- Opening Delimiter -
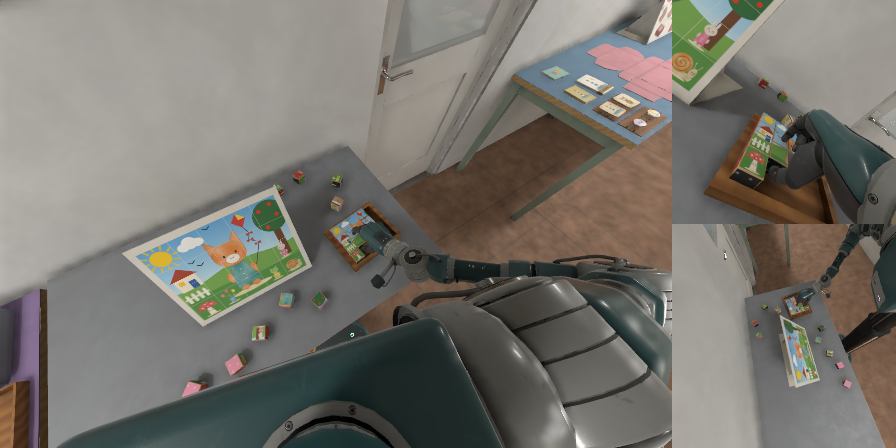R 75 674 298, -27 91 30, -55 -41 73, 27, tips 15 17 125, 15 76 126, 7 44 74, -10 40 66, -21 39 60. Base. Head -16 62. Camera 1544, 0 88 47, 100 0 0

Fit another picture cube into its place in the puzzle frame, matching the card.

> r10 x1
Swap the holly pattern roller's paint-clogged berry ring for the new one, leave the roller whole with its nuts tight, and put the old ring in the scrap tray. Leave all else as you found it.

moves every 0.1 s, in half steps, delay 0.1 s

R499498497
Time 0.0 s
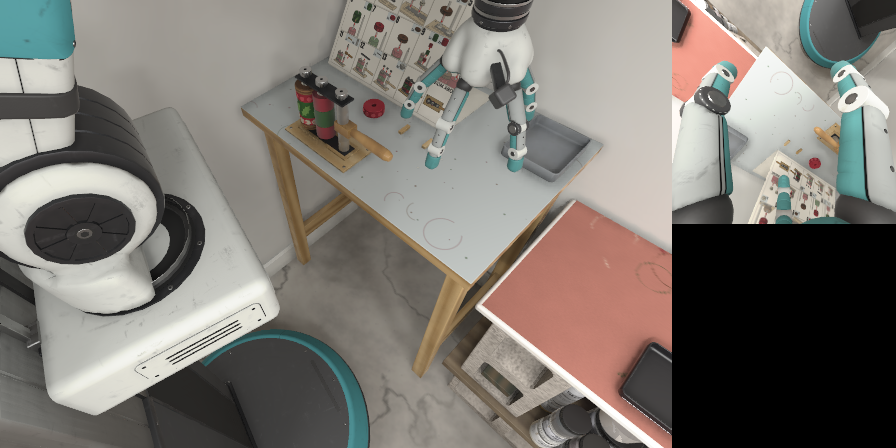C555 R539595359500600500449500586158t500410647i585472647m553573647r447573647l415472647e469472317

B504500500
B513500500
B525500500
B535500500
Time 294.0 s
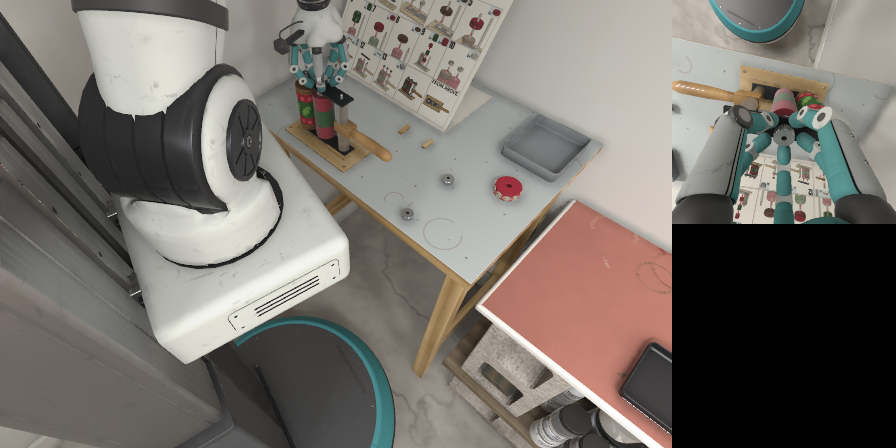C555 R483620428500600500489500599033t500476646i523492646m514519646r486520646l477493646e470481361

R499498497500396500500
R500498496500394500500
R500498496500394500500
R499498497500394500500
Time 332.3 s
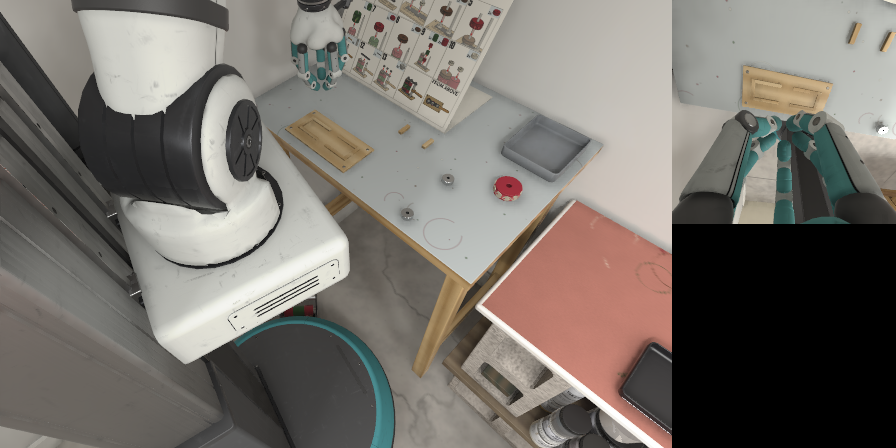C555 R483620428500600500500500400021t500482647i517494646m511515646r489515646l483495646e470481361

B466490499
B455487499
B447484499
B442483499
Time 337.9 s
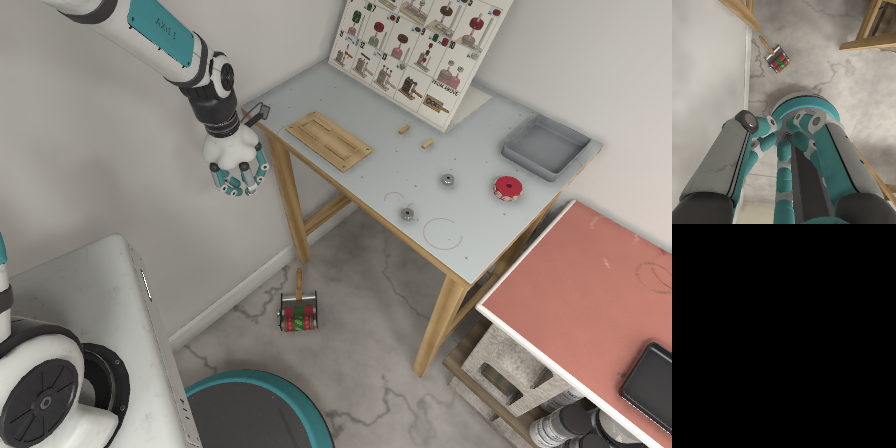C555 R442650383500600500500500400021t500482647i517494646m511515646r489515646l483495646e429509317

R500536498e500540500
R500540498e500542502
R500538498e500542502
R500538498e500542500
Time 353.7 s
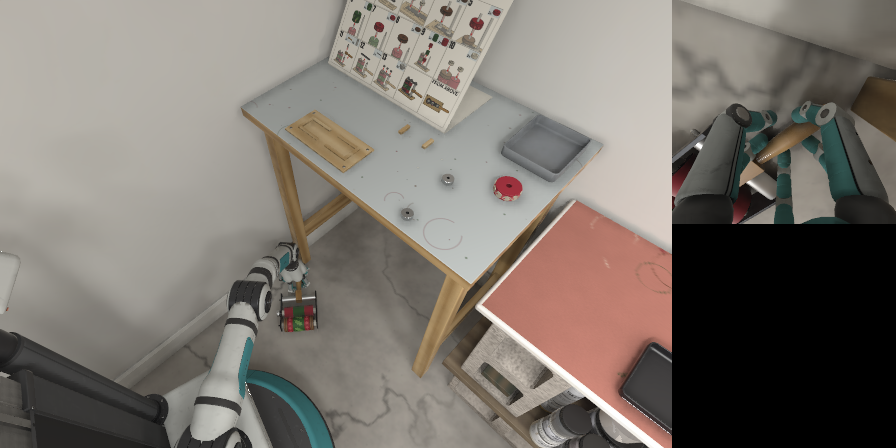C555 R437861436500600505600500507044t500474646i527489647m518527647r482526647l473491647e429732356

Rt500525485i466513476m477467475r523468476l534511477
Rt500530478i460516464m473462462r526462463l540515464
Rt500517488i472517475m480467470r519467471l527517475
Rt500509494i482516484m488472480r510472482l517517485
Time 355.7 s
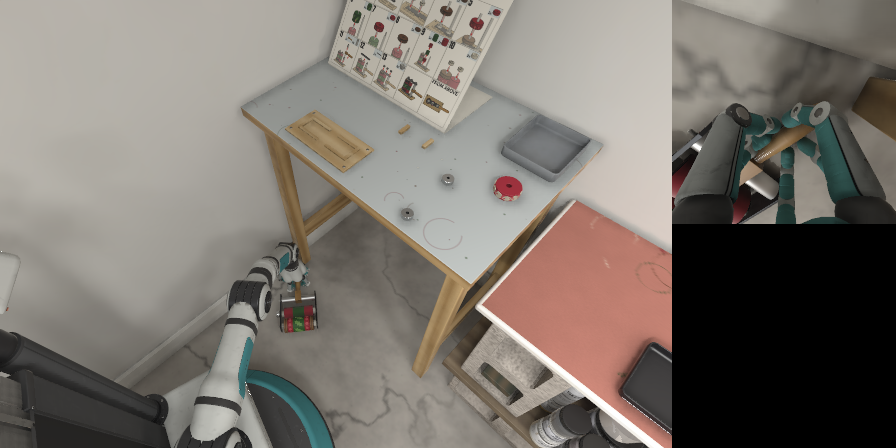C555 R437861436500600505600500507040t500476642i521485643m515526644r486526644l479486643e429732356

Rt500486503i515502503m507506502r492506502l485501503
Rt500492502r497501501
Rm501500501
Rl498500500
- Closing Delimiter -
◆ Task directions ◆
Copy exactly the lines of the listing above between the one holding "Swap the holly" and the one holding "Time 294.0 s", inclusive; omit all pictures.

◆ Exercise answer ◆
Swap the holly pattern roller's paint-clogged berry ring for the new one, leave the roller whole with its nuts tight, and put the old ring in the scrap tray. Leave all else as you found it.

moves every 0.1 s, in half steps, delay 0.1 s

R499498497
Time 0.0 s
C555 R539595359500600500449500586158t500410647i585472647m553573647r447573647l415472647e469472317

B504500500
B513500500
B525500500
B535500500
Time 294.0 s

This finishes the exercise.